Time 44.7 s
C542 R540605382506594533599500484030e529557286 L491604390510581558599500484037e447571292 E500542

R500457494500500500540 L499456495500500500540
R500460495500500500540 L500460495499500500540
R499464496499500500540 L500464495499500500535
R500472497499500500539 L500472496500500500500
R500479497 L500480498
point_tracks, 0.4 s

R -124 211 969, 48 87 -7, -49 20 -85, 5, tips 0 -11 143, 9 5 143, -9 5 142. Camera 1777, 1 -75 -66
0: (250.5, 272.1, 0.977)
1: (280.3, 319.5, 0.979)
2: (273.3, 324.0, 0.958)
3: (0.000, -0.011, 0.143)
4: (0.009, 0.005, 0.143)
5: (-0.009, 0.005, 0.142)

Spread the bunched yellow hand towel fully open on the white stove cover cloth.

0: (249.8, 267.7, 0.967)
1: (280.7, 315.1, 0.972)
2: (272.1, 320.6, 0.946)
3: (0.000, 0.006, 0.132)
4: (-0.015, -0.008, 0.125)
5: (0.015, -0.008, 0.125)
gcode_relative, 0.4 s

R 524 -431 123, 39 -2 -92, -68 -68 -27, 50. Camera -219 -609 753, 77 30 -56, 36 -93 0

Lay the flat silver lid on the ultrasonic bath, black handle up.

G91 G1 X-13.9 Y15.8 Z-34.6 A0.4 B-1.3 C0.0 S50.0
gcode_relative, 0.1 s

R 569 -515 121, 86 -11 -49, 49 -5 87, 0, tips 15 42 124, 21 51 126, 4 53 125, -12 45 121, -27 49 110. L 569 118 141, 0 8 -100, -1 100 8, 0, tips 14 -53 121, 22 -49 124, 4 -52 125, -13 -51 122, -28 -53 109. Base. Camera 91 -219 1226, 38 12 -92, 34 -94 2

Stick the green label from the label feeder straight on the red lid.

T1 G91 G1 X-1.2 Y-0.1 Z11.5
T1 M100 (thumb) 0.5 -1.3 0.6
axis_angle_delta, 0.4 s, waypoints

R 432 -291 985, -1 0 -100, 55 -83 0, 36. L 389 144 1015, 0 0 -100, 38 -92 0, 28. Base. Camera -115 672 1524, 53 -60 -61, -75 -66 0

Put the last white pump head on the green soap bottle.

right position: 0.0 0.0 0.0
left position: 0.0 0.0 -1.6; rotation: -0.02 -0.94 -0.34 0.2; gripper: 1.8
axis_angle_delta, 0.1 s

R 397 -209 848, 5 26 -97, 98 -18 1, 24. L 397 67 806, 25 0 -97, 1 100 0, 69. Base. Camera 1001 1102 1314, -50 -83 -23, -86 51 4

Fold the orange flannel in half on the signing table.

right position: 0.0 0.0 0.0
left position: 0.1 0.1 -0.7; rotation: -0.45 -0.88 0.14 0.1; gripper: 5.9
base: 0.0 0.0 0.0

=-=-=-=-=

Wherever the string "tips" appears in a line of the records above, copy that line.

R -124 211 969, 48 87 -7, -49 20 -85, 5, tips 0 -11 143, 9 5 143, -9 5 142. Camera 1777, 1 -75 -66
R 569 -515 121, 86 -11 -49, 49 -5 87, 0, tips 15 42 124, 21 51 126, 4 53 125, -12 45 121, -27 49 110. L 569 118 141, 0 8 -100, -1 100 8, 0, tips 14 -53 121, 22 -49 124, 4 -52 125, -13 -51 122, -28 -53 109. Base. Camera 91 -219 1226, 38 12 -92, 34 -94 2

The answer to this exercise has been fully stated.